Published on December 20th, 2012 | by Business Authors


Working While on Vacation: 10 Must-Follow Tips

Vacations used to mean time away from work spent with family and friends. It used to entail adventures frolicking on the beach, hiking in a secluded area, or skiing down a mountain.

That was then; this is now.

With smartphones and Wi-Fi, more of the workforce is expected to be accessible during any time away from the office, whether it’s for a dentist appointment or vacation.

While working while in a Waikiki hotel could be worse, it’s still important that you take the time to enjoy your vacation… and don’t work it away.

Here are 10 tips to achieving the work-vacation balance:

1. Tell co-workers and those with whom you come in contact regularly when and where you are heading. Be up front and explain that you are on vacation, which will (hopefully) curtail any must-have meetings or conference calls.

2. Set check-in times before departure. If you’re not required to be accessible 24 hours a day, keep your phone or laptop in your hotel room while out with your family. Check your voicemail and email once or twice a day at a previously agreed upon time.

3. Double-check the hotel or lodging area to ensure that it offers free Wi-Fi or Internet service 24 hours a day. Know where it is located, whether it’s in each room, the lobby, or a specific office area in the hotel.

4. Triple-check your luggage. Remember to bring any hardware necessary to connect to the Internet, any paper information or presentations, jump drives, portable mouse, etc.

5. Carve out specific times when work will be completed.
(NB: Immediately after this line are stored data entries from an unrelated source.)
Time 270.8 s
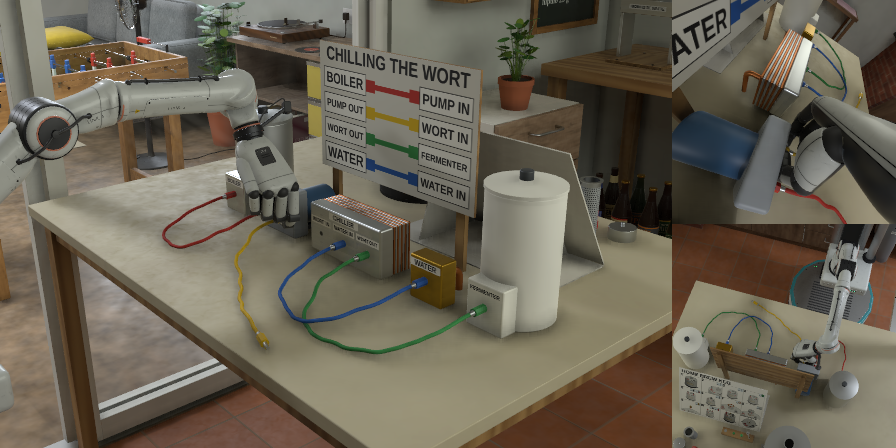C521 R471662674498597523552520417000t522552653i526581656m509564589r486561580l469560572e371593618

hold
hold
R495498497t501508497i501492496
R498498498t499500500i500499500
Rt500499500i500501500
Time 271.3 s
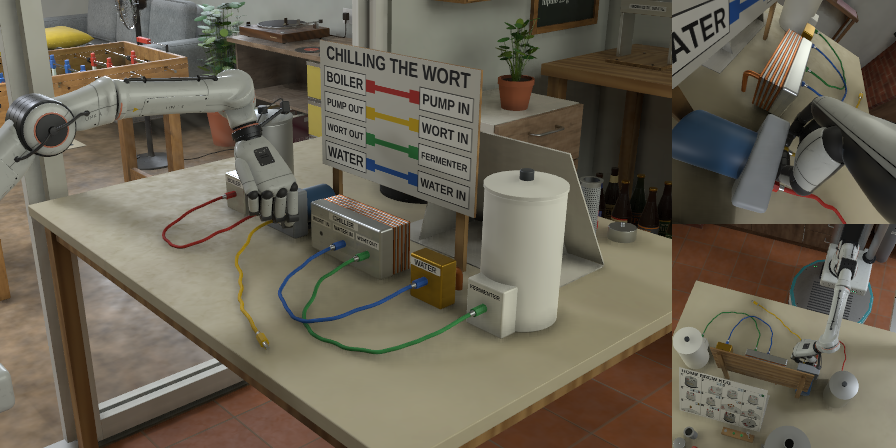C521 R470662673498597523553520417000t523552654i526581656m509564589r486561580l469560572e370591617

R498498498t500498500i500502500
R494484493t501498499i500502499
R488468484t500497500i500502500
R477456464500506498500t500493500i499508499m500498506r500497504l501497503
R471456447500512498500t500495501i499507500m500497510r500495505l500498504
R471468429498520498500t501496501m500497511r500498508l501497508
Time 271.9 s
If child care is necessary, iron out the details in advance with a fellow vacationer or see if the hotel offers a children’s program. Now, you won’t be interrupted and your kids won’t be bored hanging out in the hotel room while you work.

6. Bring your sense of humor. Work will interrupt play and vice versa. There’s no way to avoid children talking during an office conference call or a work call during play time.

7. Create a to-do list before arriving at your destination. Realize that you are not working a 40- or 50-hour work week. Vacation is meant to be downtime, so make sure to give yourself a break.

8. Set your out-of-office autoreply and keep it up, regardless of whether you are checking email. Those who can wait for a response until after you return will appreciate the heads up that you are away until a certain date. Offer a day that the person can expect a reply.

9. Squash the tendency to check in with the office or have emails load automatically on your smartphone. If you can’t resist, stash the phone in your room. Enjoy your family…the work can wait until the previously designated check-in time.

10. Hash out compensation. Most salaried employees and those in management will not be compensated. However, it’s worth talking it over with your supervisor. (Even if that means receiving an extra day off.)

All in all, working during a vacation can be successful if planned appropriately in advance. Giving your family and friends the heads up that you must check in with the office or take care of a few things is an appreciated courtesy, as well. The drive to excel doesn’t disappear with a week off, but the need to unplug and relax is necessary for all people. Finding that balance between work life and home life is difficult during a regular week, let alone a vacation week. When boundaries are set, all parties are on the same page.